Keammar Daley

Personal information
- Full name: Keammar Rudolph Daley
- Date of birth: 18 February 1988 (age 38)
- Place of birth: Kingston, Jamaica
- Height: 5 ft 8 in (1.73 m)
- Position: Forward

Team information
- Current team: Waterhouse F.C.

Youth career
- 2003–2006: Jamaica College

Senior career*
- Years: Team / Apps / (Gls)
- 2004–2009: Meadhaven / 88 / (23)
- 2009–2011: Tivoli Gardens / 52 / (16)
- 2011–2013: Preston North End / 8 / (1)
- 2013–2015: Tivoli Gardens / 1 / (1)
- 2015–2016: Harbour View F.C. / 1 / (1)
- 2016–2018: UWI F.C. / 10 / (1)
- 2018-: Waterhouse F.C.

International career^{‡}
- 2006–2007: Jamaica U20 / 8 / (5)
- 2007: Jamaica U23 / 2 / (0)
- 2008–: Jamaica / 27 / (2)

= Keammar Daley =

Jamaican footballer (born 1988)

Keammar Rudolph Daley (born 18 February 1988) is a Jamaican footballer who is currently plays for Waterhouse F.C. as a forward

==Career==

===Club===

==== Meadhaven United ====
Daley had played with Meadhaven United as a midfielder since 2004 under the guidance of the late coach, David Hunt. Daley bagged 12 goals in the 2008/2009 Digicel Premier League (DPL) season, which led to him winning the Junior Player of the Season award in the DPL. Daley also won the Player of the Season award the same year in the National Under-21 League. For the 2009/2010 DPL season, Daley initially signed with previous champions, Tivoli Gardens FC, on a season-long loan. However, the transfer was later made permanent.

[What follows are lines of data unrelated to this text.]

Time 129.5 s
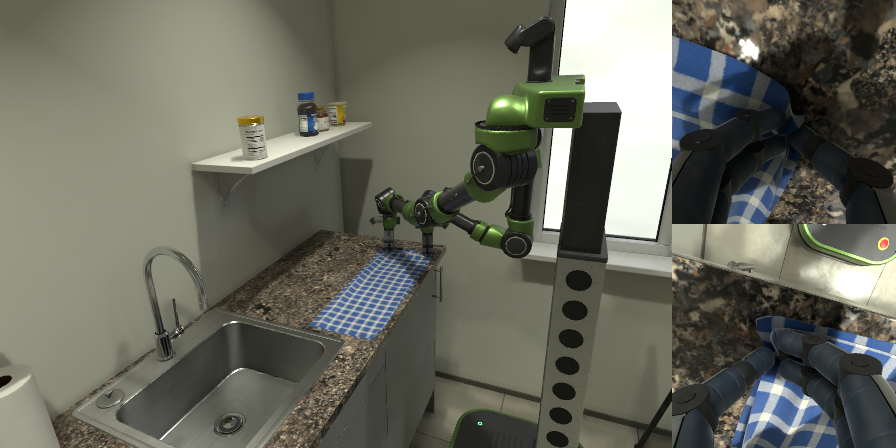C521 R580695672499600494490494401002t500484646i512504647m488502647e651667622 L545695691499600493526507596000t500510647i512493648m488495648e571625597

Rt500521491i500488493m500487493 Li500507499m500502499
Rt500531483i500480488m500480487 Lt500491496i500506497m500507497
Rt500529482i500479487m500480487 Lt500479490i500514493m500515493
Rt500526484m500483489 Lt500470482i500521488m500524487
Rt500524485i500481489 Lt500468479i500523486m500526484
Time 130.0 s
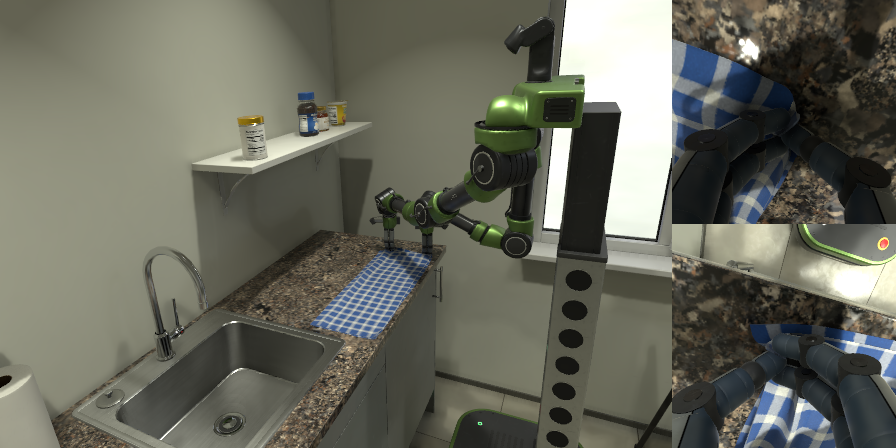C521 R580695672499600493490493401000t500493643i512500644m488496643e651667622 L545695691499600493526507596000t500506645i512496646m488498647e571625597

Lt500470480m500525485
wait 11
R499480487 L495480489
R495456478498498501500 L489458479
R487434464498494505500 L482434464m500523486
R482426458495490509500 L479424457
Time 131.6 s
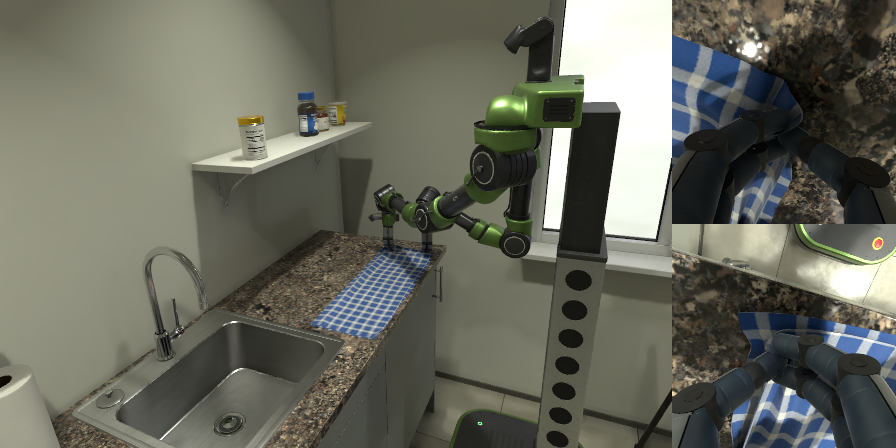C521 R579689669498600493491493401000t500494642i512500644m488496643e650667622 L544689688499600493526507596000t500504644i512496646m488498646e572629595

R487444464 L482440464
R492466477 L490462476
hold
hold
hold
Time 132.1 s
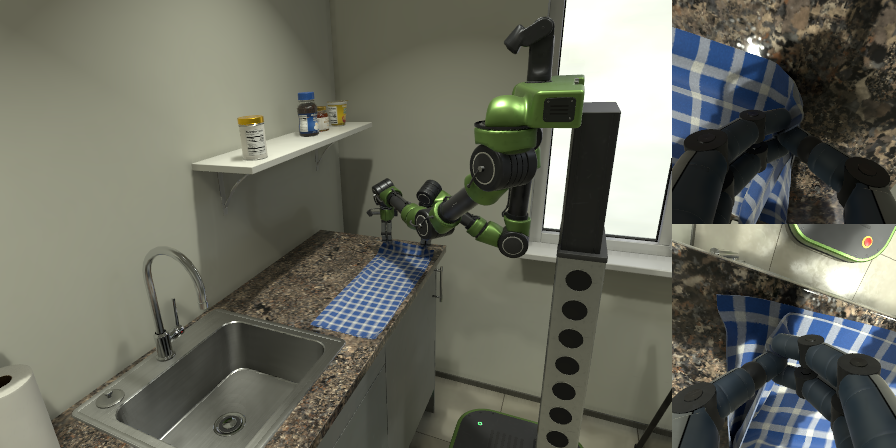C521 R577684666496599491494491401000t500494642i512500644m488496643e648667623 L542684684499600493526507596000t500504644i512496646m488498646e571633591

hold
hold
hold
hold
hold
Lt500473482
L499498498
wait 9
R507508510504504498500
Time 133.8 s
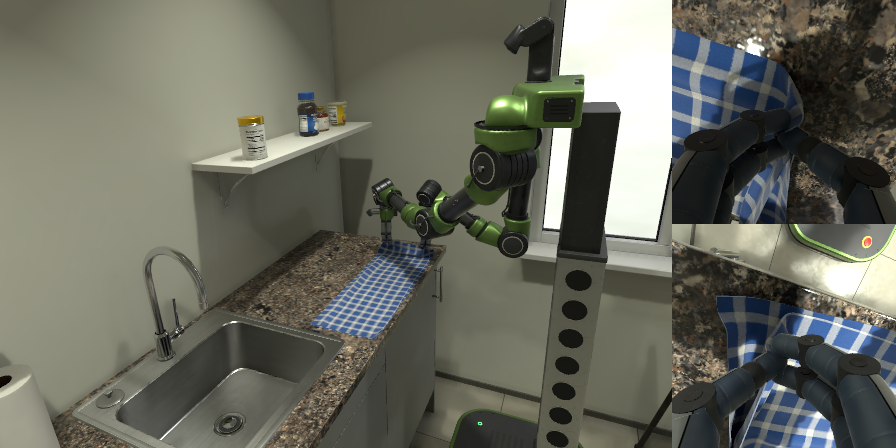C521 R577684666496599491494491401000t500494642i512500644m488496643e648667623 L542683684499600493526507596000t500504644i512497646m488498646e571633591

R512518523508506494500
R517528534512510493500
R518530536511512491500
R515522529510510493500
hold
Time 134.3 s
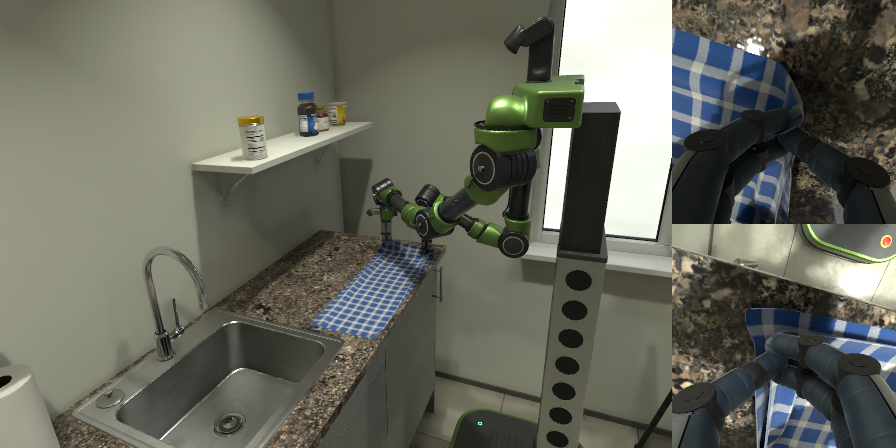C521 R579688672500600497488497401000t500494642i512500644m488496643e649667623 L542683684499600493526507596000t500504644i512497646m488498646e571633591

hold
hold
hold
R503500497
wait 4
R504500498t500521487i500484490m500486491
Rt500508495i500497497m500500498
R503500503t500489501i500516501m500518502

==== Tivoli Gardens FC ====
Daley had a strong 2009/2010 DPL season, leading his team to the end of the first-round final. He has scored 10 goals for Tivoli Gardens as of April 2010. In 2010/2011, Daley led Tivoli Gardens to their fifth Premiere League title.

====Preston North End====
After having a successful trial period over the summer, Daley signed a two-year deal for English League 1 club Preston North End on transfer deadline day Wednesday 31 August 2011. He made his debut in the 2–1 defeat against Southampton in the League Cup, but was substituted at half time.

Daley's contract was mutually terminated on 13 January 2013.

=== Tivoli Gardens FC ===

Following his release from Preston North End in early 2013, Daley, in April 2013, returned to Tivoli Gardens.

=== Harbour View FC ===

Daley had a brief stint at Harbour View F.C. from August 2015 – January 2016.

=== UWI FC ===

In January 2016, Daley moved to UWI F.C.

=== Waterhouse F.C. ===

For the 2018-2019 RSPL, Daley moved to Waterhouse F.C.

== International ==
Youth

Keammar Daley was a member of the 2007 U-20 National team at the CONCACAF finals, and also had an outstanding tournament at the 2007 Pan American Games in Rio de Janeiro. His four-goal tally resulted in a silver medal for Jamaica. Daley also appeared for Jamaica's U-23 team in 2007 during an Olympic qualifying match in Haiti.

Senior

Daley is a member of the Jamaica national football team, who made his senior national team debut in July 2008 versus El Salvador. He scored his first senior national team goal for the "Reggae Boyz" in June 2009, in a friendly game against Panama. Daley most recent played for Jamaica in a 2–1 loss to Argentina. He also featured prominently in 2011 for the Reggaeboyz, leading the team to the quarterfinals of the 2011 CONCACAF Gold Cup.